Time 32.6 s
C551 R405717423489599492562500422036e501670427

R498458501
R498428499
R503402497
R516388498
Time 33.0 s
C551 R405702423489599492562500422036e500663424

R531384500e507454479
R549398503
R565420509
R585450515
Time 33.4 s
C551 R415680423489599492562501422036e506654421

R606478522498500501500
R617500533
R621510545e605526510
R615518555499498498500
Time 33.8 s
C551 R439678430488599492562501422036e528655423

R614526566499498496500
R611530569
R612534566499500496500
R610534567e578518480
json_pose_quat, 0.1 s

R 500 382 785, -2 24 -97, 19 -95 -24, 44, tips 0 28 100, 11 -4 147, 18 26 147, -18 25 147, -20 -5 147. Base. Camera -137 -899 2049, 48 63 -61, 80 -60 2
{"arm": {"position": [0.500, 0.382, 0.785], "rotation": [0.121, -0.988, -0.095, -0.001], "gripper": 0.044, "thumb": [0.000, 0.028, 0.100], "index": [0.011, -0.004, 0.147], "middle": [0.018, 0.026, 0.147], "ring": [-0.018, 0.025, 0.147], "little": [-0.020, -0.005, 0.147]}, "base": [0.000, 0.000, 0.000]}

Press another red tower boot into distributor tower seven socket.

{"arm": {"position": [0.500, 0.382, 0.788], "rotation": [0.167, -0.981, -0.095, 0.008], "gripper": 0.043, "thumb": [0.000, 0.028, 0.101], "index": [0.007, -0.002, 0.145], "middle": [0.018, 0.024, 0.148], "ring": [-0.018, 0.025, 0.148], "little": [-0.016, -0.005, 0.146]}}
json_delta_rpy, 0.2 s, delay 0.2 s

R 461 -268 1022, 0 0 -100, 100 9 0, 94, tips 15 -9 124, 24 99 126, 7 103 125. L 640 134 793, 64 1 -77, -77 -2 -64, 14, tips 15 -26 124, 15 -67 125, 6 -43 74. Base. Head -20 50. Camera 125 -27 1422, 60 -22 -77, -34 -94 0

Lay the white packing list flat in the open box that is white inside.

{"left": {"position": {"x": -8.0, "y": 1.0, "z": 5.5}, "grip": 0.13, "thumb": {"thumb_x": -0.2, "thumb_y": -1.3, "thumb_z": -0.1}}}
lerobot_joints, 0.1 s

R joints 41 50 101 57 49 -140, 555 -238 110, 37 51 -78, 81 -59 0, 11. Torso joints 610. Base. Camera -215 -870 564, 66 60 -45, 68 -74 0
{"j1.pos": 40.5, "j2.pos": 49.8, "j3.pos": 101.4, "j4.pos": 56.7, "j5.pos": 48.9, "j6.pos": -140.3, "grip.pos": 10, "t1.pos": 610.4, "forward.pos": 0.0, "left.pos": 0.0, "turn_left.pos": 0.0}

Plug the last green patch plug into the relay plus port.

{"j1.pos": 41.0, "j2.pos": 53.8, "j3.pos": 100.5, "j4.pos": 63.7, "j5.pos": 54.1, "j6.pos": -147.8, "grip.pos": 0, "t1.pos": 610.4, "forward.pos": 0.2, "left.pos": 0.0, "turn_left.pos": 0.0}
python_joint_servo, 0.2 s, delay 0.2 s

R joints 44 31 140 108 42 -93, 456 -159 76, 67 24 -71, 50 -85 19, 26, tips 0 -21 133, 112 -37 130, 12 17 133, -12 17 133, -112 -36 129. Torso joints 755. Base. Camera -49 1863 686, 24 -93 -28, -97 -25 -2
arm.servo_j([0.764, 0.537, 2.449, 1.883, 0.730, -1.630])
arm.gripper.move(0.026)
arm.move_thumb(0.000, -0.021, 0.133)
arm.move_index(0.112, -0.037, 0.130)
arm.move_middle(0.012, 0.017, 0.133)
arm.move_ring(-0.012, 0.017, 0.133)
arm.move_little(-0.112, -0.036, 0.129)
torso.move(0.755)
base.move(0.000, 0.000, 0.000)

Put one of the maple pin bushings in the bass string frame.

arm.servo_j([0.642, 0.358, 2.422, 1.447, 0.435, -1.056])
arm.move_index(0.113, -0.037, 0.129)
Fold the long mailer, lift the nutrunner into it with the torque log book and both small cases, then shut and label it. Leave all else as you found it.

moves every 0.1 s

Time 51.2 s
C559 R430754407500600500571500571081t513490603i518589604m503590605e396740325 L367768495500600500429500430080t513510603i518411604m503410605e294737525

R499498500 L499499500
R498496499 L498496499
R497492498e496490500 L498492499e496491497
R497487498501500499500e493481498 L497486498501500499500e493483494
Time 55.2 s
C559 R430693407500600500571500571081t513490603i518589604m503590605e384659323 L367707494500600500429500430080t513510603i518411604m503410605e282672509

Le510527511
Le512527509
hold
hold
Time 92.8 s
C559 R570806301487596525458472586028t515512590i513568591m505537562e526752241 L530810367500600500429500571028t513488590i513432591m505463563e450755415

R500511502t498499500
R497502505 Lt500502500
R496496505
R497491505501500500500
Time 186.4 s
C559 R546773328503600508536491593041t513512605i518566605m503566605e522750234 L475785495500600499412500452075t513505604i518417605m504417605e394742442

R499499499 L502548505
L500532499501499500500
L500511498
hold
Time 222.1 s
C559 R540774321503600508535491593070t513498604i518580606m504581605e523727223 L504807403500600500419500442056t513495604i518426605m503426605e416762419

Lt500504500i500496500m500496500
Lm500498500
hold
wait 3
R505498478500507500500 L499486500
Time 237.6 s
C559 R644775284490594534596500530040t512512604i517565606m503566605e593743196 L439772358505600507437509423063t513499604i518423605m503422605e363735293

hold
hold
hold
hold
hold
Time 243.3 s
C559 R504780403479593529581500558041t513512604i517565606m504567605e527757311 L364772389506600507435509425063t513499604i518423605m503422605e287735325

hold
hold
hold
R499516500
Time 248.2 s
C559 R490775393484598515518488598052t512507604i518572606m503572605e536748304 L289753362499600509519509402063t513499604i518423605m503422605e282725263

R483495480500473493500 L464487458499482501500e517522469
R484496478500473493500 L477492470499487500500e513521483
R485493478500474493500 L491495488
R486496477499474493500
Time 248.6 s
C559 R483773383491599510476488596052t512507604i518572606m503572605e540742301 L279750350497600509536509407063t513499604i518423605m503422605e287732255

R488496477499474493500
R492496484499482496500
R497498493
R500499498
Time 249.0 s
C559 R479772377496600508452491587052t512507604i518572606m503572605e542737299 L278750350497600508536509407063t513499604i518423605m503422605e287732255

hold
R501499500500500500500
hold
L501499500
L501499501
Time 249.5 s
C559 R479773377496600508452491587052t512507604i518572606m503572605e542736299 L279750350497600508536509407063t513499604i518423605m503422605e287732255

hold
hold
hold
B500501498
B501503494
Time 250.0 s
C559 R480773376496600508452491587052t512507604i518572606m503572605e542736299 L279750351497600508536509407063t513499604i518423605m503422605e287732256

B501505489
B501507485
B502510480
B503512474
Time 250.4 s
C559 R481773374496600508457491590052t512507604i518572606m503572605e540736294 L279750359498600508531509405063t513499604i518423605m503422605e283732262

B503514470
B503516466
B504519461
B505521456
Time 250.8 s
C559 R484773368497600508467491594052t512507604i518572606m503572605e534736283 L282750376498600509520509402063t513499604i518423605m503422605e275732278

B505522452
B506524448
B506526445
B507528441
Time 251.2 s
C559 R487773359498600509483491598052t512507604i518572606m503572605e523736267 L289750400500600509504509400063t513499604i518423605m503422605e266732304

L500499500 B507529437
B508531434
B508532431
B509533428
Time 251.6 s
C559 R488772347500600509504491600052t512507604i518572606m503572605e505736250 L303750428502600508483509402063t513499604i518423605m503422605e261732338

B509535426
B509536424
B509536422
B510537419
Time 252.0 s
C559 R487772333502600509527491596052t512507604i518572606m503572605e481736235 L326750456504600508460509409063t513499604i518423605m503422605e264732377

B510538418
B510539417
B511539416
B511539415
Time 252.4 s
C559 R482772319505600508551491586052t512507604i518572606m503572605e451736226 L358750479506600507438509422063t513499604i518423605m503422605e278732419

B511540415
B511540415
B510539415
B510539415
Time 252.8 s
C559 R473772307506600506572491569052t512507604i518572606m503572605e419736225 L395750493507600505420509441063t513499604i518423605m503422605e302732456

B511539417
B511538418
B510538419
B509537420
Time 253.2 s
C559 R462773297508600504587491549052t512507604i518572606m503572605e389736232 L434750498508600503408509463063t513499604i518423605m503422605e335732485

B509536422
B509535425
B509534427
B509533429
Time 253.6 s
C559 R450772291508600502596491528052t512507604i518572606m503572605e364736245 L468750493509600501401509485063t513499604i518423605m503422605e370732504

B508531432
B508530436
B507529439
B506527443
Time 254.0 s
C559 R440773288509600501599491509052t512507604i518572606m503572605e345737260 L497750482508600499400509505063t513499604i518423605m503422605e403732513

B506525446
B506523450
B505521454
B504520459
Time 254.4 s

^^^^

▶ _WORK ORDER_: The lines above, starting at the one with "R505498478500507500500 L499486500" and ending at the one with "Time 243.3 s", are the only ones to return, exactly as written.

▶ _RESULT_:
R505498478500507500500 L499486500
Time 237.6 s
C559 R644775284490594534596500530040t512512604i517565606m503566605e593743196 L439772358505600507437509423063t513499604i518423605m503422605e363735293

hold
hold
hold
hold
hold
Time 243.3 s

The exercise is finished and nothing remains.